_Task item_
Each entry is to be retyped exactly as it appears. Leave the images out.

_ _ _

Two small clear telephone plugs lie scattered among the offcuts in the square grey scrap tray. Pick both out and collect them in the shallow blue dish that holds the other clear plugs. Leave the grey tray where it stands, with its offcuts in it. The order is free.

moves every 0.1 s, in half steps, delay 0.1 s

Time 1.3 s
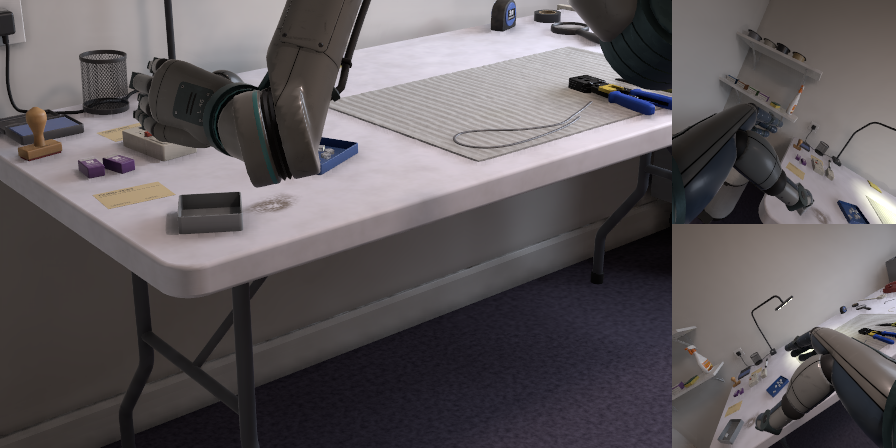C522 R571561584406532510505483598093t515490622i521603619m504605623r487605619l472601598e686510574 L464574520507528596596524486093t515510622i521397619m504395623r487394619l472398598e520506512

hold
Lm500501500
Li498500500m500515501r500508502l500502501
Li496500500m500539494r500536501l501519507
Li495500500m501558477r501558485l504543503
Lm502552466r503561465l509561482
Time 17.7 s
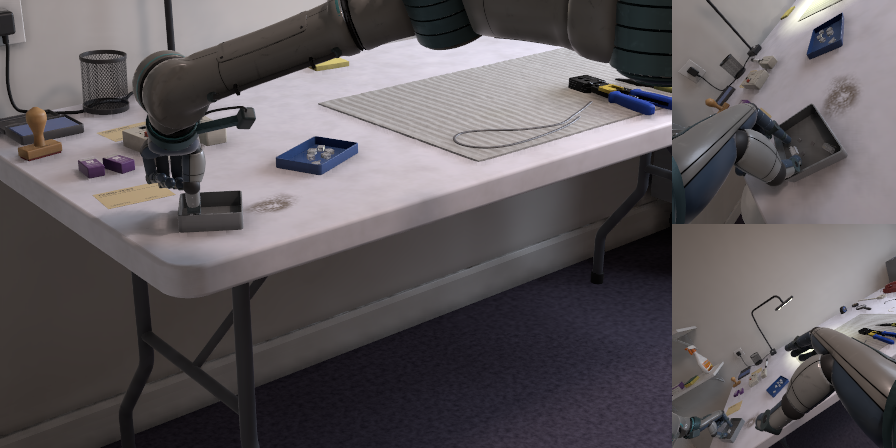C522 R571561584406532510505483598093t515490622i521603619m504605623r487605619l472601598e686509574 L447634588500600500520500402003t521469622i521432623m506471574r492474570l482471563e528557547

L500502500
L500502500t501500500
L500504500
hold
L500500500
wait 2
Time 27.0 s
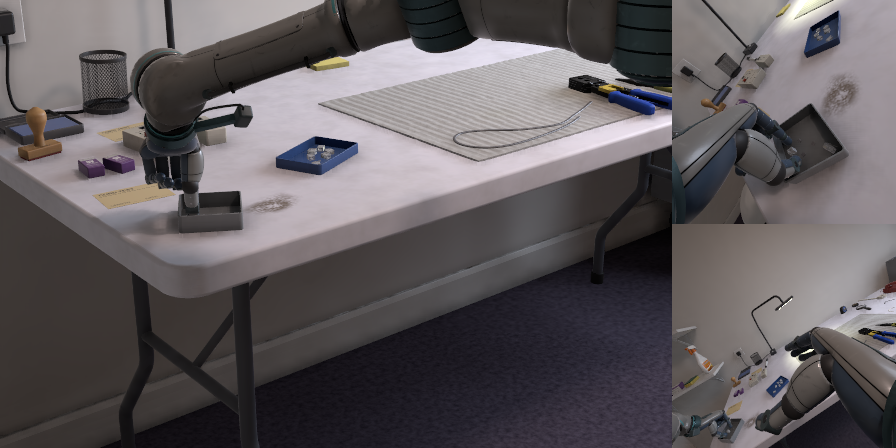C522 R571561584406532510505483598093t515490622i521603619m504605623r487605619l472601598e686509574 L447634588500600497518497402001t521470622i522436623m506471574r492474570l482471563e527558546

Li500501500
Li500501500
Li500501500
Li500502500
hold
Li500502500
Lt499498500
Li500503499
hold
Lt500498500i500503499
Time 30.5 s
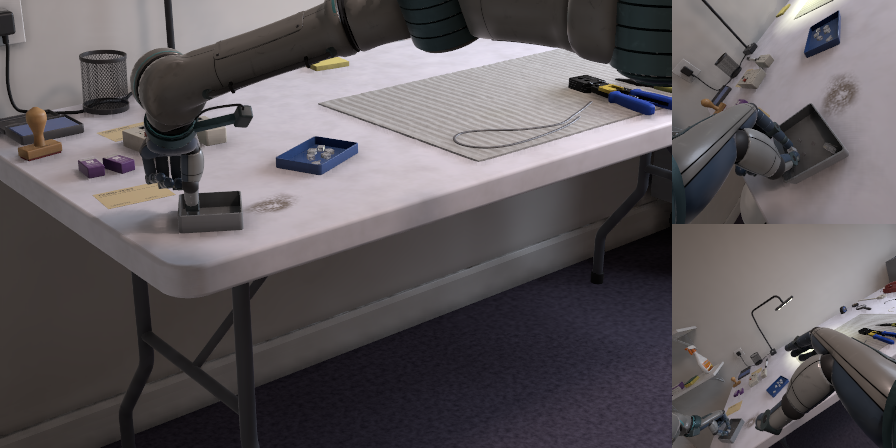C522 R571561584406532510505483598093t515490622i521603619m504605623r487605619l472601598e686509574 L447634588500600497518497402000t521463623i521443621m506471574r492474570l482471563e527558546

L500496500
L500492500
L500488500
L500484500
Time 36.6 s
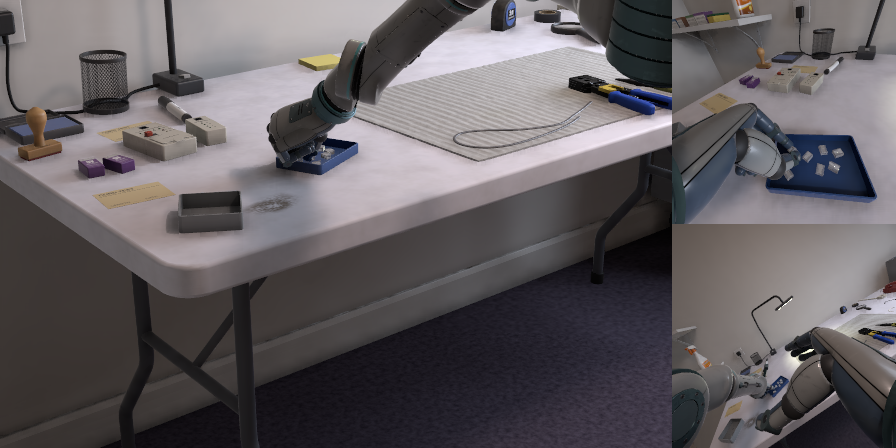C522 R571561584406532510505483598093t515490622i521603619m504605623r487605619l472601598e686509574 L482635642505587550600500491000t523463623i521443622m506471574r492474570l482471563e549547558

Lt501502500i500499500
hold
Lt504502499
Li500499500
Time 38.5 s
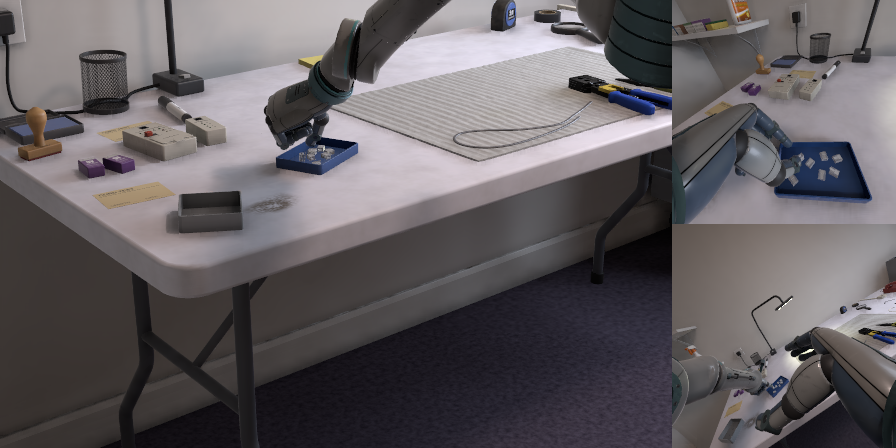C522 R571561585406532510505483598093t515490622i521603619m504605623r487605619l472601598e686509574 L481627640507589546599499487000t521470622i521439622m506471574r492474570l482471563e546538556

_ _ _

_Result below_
Two small clear telephone plugs lie scattered among the offcuts in the square grey scrap tray. Pick both out and collect them in the shallow blue dish that holds the other clear plugs. Leave the grey tray where it stands, with its offcuts in it. The order is free.

moves every 0.1 s, in half steps, delay 0.1 s

Time 1.3 s
C522 R571561584406532510505483598093t515490622i521603619m504605623r487605619l472601598e686510574 L464574520507528596596524486093t515510622i521397619m504395623r487394619l472398598e520506512

hold
Lm500501500
Li498500500m500515501r500508502l500502501
Li496500500m500539494r500536501l501519507
Li495500500m501558477r501558485l504543503
Lm502552466r503561465l509561482
Time 17.7 s
C522 R571561584406532510505483598093t515490622i521603619m504605623r487605619l472601598e686509574 L447634588500600500520500402003t521469622i521432623m506471574r492474570l482471563e528557547

L500502500
L500502500t501500500
L500504500
hold
L500500500
wait 2
Time 27.0 s
C522 R571561584406532510505483598093t515490622i521603619m504605623r487605619l472601598e686509574 L447634588500600497518497402001t521470622i522436623m506471574r492474570l482471563e527558546

Li500501500
Li500501500
Li500501500
Li500502500
hold
Li500502500
Lt499498500
Li500503499
hold
Lt500498500i500503499
Time 30.5 s
C522 R571561584406532510505483598093t515490622i521603619m504605623r487605619l472601598e686509574 L447634588500600497518497402000t521463623i521443621m506471574r492474570l482471563e527558546

L500496500
L500492500
L500488500
L500484500
Time 36.6 s
C522 R571561584406532510505483598093t515490622i521603619m504605623r487605619l472601598e686509574 L482635642505587550600500491000t523463623i521443622m506471574r492474570l482471563e549547558

Lt501502500i500499500
hold
Lt504502499
Li500499500
Time 38.5 s
C522 R571561585406532510505483598093t515490622i521603619m504605623r487605619l472601598e686509574 L481627640507589546599499487000t521470622i521439622m506471574r492474570l482471563e546538556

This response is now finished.